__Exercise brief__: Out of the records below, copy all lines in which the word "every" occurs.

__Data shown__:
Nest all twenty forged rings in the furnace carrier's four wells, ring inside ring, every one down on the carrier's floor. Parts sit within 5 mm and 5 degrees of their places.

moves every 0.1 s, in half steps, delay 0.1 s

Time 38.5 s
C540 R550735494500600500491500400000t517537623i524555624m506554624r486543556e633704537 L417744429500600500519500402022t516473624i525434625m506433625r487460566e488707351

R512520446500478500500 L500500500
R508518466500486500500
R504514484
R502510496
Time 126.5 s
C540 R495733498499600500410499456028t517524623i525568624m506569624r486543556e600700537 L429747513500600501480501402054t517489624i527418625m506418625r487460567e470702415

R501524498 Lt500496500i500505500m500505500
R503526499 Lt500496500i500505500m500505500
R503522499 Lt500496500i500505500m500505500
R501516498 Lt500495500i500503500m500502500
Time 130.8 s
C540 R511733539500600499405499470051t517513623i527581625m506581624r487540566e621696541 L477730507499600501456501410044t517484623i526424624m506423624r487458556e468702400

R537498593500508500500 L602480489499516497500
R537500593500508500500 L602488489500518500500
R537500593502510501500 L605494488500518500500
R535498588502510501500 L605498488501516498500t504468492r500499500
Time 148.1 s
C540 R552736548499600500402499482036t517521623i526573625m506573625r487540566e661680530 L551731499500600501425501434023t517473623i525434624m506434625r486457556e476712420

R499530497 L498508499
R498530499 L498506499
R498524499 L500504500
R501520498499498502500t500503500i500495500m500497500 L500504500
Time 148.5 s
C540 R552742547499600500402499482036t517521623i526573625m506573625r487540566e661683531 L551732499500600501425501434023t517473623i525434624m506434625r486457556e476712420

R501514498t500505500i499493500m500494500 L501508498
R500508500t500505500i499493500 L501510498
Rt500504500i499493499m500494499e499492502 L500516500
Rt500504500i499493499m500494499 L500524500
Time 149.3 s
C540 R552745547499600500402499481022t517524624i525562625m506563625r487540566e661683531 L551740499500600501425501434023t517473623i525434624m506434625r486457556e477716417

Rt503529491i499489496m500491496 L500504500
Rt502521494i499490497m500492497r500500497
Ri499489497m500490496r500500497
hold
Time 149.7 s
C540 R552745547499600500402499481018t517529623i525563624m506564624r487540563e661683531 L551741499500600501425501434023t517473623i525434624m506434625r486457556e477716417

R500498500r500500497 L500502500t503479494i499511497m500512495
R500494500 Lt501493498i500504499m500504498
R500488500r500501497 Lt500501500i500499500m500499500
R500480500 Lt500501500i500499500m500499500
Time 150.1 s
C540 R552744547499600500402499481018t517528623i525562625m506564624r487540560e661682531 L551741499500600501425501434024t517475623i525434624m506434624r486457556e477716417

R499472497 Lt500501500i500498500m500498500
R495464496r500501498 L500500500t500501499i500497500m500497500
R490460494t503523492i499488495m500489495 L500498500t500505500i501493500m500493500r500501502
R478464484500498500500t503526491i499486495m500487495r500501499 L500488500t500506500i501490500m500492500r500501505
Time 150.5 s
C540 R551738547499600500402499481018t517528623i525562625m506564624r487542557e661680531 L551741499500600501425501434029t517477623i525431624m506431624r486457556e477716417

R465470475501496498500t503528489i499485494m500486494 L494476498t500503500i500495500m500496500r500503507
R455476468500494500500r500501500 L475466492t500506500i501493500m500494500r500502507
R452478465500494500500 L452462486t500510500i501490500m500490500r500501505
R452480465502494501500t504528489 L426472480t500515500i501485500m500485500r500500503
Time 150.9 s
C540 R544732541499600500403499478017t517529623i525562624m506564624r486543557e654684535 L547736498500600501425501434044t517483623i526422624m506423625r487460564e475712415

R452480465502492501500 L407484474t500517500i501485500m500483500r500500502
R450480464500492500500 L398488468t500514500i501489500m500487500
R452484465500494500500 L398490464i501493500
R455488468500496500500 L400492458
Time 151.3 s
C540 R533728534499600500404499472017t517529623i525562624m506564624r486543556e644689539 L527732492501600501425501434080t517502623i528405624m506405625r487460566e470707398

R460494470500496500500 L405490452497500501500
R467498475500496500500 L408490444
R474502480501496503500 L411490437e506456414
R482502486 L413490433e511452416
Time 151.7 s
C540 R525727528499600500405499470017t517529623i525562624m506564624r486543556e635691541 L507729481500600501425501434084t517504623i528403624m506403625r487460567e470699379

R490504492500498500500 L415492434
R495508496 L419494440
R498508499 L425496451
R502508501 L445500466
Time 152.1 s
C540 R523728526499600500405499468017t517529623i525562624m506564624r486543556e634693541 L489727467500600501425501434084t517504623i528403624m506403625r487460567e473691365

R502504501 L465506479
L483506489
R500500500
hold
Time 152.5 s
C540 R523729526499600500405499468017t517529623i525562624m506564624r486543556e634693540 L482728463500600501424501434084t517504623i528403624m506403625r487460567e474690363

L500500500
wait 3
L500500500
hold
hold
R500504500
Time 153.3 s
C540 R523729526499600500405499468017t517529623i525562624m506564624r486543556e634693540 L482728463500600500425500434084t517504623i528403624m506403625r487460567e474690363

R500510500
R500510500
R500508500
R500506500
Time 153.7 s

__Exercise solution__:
Nest all twenty forged rings in the furnace carrier's four wells, ring inside ring, every one down on the carrier's floor. Parts sit within 5 mm and 5 degrees of their places.
moves every 0.1 s, in half steps, delay 0.1 s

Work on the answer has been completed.